Minister of State for Energy
- In office 28 June 2007 – 5 October 2008
- Prime Minister: Gordon Brown
- Preceded by: The Lord Truscott
- Succeeded by: Mike O'Brien
- In office 11 May 2005 – 10 November 2006
- Prime Minister: Tony Blair
- Preceded by: Mike O'Brien
- Succeeded by: The Lord Truscott

Minister of State for Science and Innovation
- In office 10 November 2006 – 28 June 2007
- Prime Minister: Tony Blair
- Preceded by: The Lord Sainsbury of Turville
- Succeeded by: Ian Pearson

Minister of State for Pensions
- In office 13 June 2003 – 6 May 2005
- Prime Minister: Tony Blair
- Preceded by: Ian McCartney
- Succeeded by: Stephen Timms

Member of Parliament for Croydon North Croydon North West (1992–1997)
- In office 9 April 1992 – 29 September 2012
- Preceded by: Humfrey Malins
- Succeeded by: Steve Reed

Personal details
- Born: 1 July 1947 Hatfield, Hertfordshire, England
- Died: 29 September 2012 (aged 65) London, England
- Party: Labour
- Spouse: Margaret Wicks
- Alma mater: University of North London, London School of Economics
- Profession: Academic

= Malcolm Wicks =

British politician and academic (1947–2012)

Malcolm Hunt Wicks (1 July 1947 – 29 September 2012) was a British Labour Party politician and academic specialising in social policy. He was a member of parliament (MP) from 1992, first for Croydon North West and then for Croydon North, until his death in 2012.

==Early life and education==
Wicks was born in Hatfield, Hertfordshire, to Arthur Wicks, a Labour member of the London County Council and later Greater London Council. He was educated at the independent Elizabeth College, Guernsey; North West London Polytechnic and the London School of Economics gaining a BSc in Sociology.

==Early career==
From 1968 to 1970, he was a research fellow of the Department of Social Administration at the University of York, then a research worker at the Centre for Environmental Studies from 1970 to 1972. Wicks worked in the Urban Deprivation Unit (abolished in 1978) of the Home Office as a social policy analyst from 1974 to 1977, and was a lecturer in Social Administration at Brunel University from 1970 to 1974. From 1977 to 1978, he was a lecturer in Social Policy at the Civil Service College (now called the National School of Government) in Ascot, then research director and secretary of the Study Commission on the Family from 1978 to 1983. He was later Director of the Family Policy Studies Centre from 1983 to 1992. He was the author and co-author of many publications, including Old and Cold: hypothermia and social policy and A Future for All: Do we need the Welfare State? His keen concern about fuel poverty led to him to act as a Trustee of the National Energy Foundation (1988–94).

He was involved in politics in Croydon, chairing his local Constituency Labour Party and standing for election to Croydon Council before his election to Parliament.

It was only revealed in his posthumous memoirs that in 1976 Wicks had leaked Cabinet papers to Frank Field at the Child Poverty Action Group.

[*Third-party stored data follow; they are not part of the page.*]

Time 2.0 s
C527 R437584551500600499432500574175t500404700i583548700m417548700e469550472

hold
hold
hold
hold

This action proved decisive in preventing the Callaghan government from introducing means testing of child benefit.

==Parliamentary career==
He was first elected in 1992 for Croydon North West after having previously contested the seat unsuccessfully in 1987.

Wicks was one of the few MPs whose Private Member's Bill reached the statute books, with the Carers (Recognition and Services) Act 1995 recognising the needs of family carers.

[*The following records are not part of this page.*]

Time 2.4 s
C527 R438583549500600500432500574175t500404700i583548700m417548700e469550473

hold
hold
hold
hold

He was Chairman of the Education Select Committee from 1998 until his July 1999 appointment as Minister for Lifelong Learning in the Department for Education and Employment. In July 2001, he moved to the Department for Work and Pensions, where he spent four years, first as Parliamentary Under Secretary of State, and then as Minister of State for Pensions. In May 2005, he was appointed as Minister for Energy at the Department of Trade and Industry in the post-election Cabinet reshuffle. In a mini-reshuffle on 10 November 2006, following the retirement of Lord Sainsbury, Wicks was appointed as Minister of State for Science and Innovation in the same department.

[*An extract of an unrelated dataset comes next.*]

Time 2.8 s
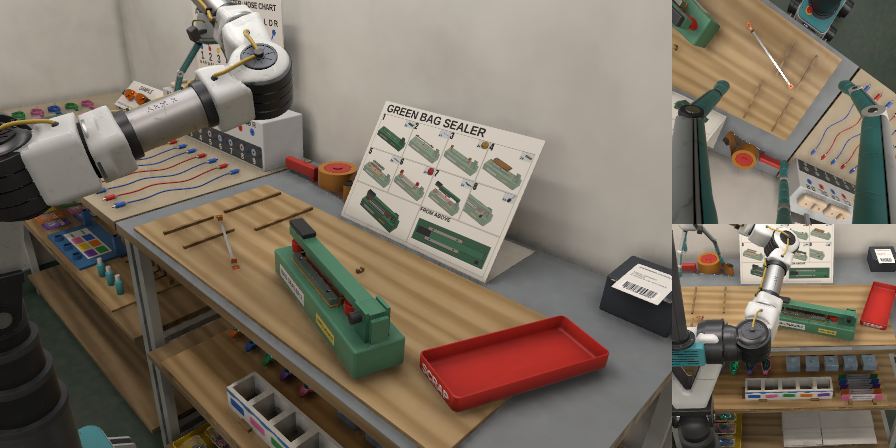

In Gordon Brown's first reshuffle on 28 June 2007, Wicks was moved to the Department for Business, Enterprise and Regulatory Reform, which replaced the Department of Trade and Industry, to resume his old role as Minister for Energy. It is reported that Wicks was intended to serve in the cabinet, but the post-it note bearing his name and position fell onto the floor. He was a vice-president of Carers UK and the Alzheimer's Society. Wicks stood down from the government in October 2008 for issues relating to a decommissioning scheme at Sellafield, accepting an appointment to the Privy Council and becoming the Prime Minister's special representative on international energy issues. He emerged with an enhanced reputation during the MPs expenses scandal being deemed a "parliamentary angel."

Wicks was re-elected as the MP for Croydon North on 6 May 2010 with an increased majority of 16,483.

==Death==
Wicks died on 29 September 2012, aged 65. He had been suffering from cancer.

==Personal life==
Wicks married Margaret Baron in 1968 and they had a son and two daughters.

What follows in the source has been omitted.